Friday, 3 February 2017

Does your probiotic contain ENZYMES and an ANTIFUNGAL ?!?

You will not find a probiotic of this kind sold ANYWHERE in the USA OR Canada!
This probiotic is changing the face of what all other probiotics claim to do for gut health.
I know this 100%. Do you understand gut health? 

No?

Do a Google search with any kind of issue you may have to see how it might relate to the health of your gut.


"What makes Plexus ProBio5 so different from what you'll find at my pharmacy counter?" You ask...
Go grab your probiotic (if you take one), and look on the label for 'CHITOSANASE'. If you don't see it, chances are your probiotic is NOT killing the fungus in your gut...but ProBio5 can!!!


Take a look at this: It's what specifically pokes the holes in the CHITIN layer (not the protein layers) of the fungal cell wall. Chitin is like the eco-skeleton of a bug.
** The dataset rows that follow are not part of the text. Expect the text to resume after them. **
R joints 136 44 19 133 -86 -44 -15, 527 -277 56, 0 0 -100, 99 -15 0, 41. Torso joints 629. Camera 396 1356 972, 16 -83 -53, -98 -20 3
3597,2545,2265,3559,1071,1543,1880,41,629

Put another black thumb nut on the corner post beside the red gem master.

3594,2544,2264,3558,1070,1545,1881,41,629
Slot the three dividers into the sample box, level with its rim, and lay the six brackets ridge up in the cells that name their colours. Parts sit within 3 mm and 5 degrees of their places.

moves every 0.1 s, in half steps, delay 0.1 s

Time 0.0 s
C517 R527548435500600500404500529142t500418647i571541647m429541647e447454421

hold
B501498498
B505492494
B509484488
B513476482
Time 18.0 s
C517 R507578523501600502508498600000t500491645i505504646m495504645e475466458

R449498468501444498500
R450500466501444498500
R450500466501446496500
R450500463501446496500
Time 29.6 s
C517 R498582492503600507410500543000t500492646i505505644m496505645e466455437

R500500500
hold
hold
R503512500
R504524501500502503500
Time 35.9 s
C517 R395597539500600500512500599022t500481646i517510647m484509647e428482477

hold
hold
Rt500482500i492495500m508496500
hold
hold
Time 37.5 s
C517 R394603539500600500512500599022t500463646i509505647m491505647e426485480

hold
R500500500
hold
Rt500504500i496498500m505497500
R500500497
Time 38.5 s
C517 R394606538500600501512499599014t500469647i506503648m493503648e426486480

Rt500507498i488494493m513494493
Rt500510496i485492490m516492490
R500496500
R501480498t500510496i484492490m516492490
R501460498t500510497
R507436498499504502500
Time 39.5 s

Digestive enzymes are not able to penetrate this layer.


THAT'S what makes it so difficult to KILL fungus!


Even fungal control products....How often do you see Chitosanase?????


Now you know the KEY ingredient in ProBio5!!!
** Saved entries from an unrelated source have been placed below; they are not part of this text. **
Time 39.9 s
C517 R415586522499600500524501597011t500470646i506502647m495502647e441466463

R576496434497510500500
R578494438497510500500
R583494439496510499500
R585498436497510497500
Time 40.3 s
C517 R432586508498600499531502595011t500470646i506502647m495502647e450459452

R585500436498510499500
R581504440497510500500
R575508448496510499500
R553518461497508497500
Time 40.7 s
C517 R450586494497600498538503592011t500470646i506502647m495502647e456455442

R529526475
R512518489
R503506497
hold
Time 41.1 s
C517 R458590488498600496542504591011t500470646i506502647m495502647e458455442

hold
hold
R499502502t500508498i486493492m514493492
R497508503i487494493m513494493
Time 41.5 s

Plexus ProBio5 doesn't have billions of CFU's like most others. Know why?


BECAUSE you don’t need billions to heal your gut. What you DO need isn’t found in most probiotics; you won’t find GRAPE SEED EXTRACT, B6, digestive enzymes, or an ANTIFUNGAL in all the others, and THAT is what is actually making all the noticeable difference!
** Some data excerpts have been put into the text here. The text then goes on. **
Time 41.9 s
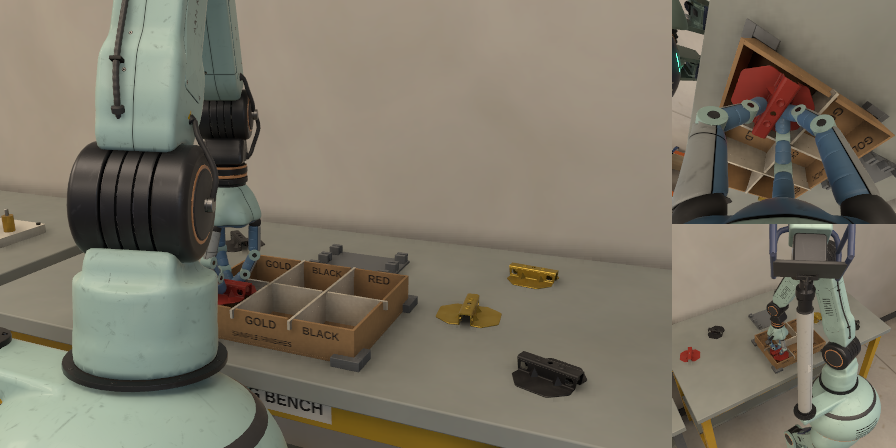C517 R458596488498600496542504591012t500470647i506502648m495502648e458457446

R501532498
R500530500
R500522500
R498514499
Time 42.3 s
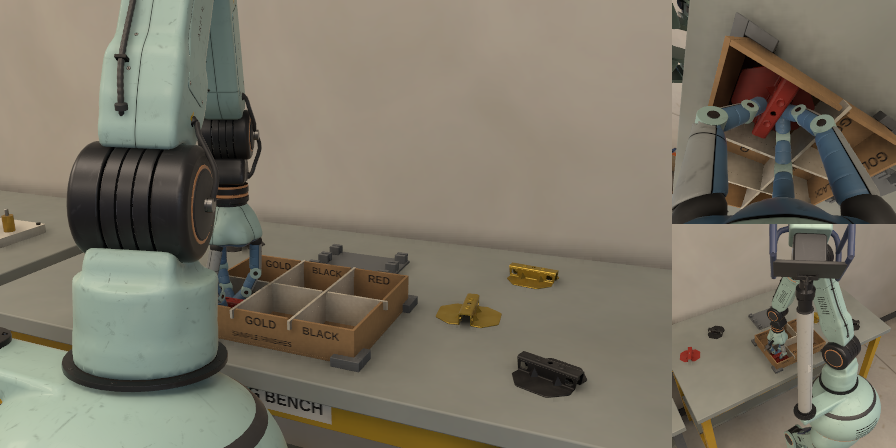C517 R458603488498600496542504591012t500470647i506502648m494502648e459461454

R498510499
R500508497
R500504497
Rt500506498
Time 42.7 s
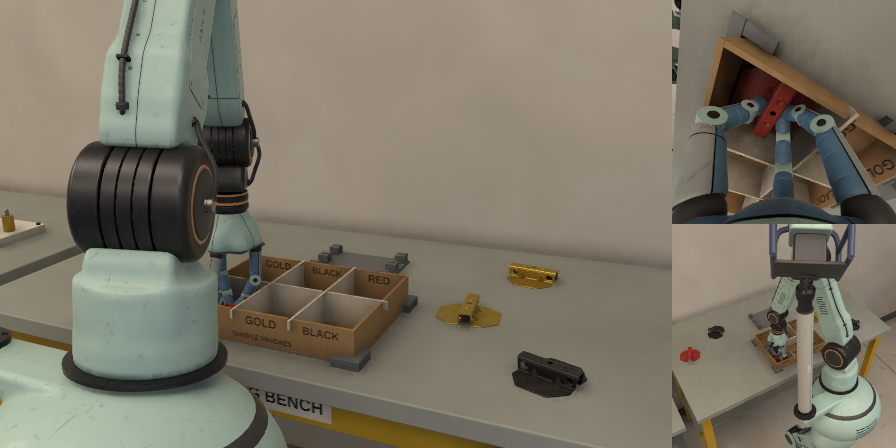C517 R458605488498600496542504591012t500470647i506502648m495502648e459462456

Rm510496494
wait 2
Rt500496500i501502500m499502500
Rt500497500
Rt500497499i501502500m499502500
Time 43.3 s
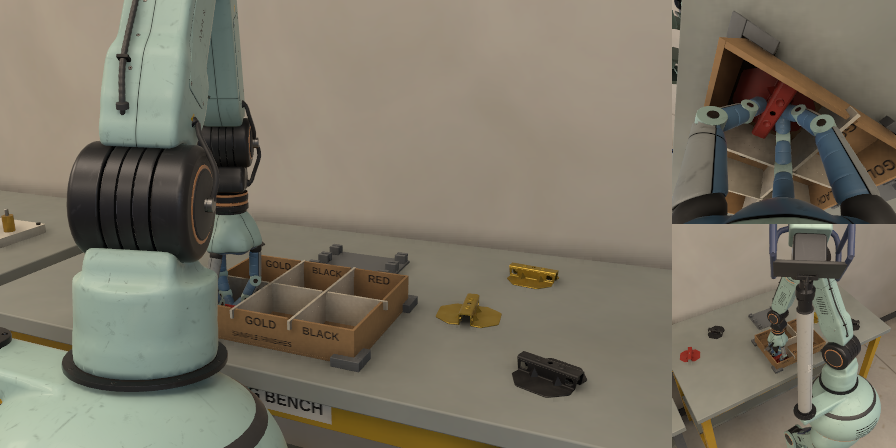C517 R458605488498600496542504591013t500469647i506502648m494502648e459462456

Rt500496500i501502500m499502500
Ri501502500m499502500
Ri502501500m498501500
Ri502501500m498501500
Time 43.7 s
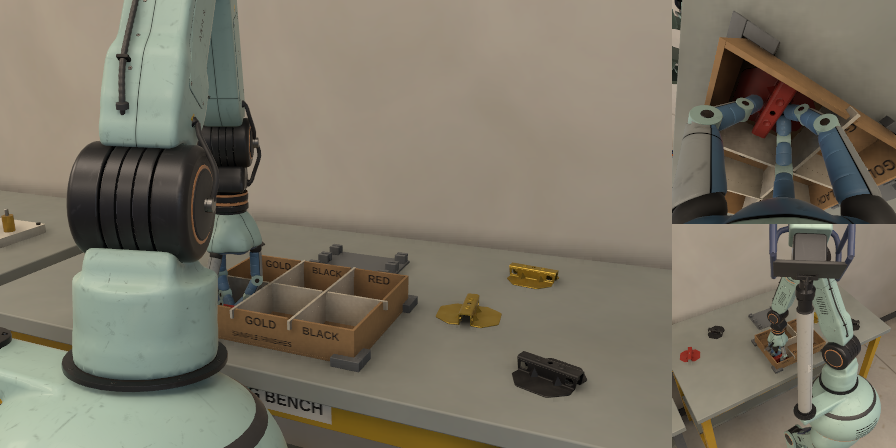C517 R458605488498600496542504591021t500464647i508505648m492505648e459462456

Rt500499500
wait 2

Do you think your refrigerated Probiotics are better? Did you know that if your refrigerated Probiotic is left out for more than just 20 min, ALL the probiotics DIE??? Yup.. That means during transport, or when the item is being stocked on the shelves, ALL the good flora is LOST.. Thankfully ours does NOT need to be refrigerated! Probio5 is truly amazing! It not only helps replace the good bacteria in your gut, but it also helps attack FUNGUS!!!

Friday, 13 January 2017

What do YOUR pipes look like ?

Well... This is kind of gross!..

For all of you visual people out there!



Just like everything you pour down the kitchen sink you soon forget about it after it's done. What if you never cleaned your kitchen pipes or took precautions to keep them clean?

Eventually, enough residue would build up from all of the things you pour down it and prevent any liquid from getting through...now think of your body the same way. What have you been pouring into your body for the last 5, 10, 20, 30, or 40 years?

THIS is how your gut and digestive tract works in a simple non scientific way. If you don't do something to breakdown the residue, then your intestines can't properly absorb the nutrients your body needs! 

😯
It is important to have something to remove toxins from my gut and REPLENISH the beneficial bacteria I need to fight off sickness and disease. Cleaning the inside is just as important, if not more important, than cleaning the outside. Do you have what it takes??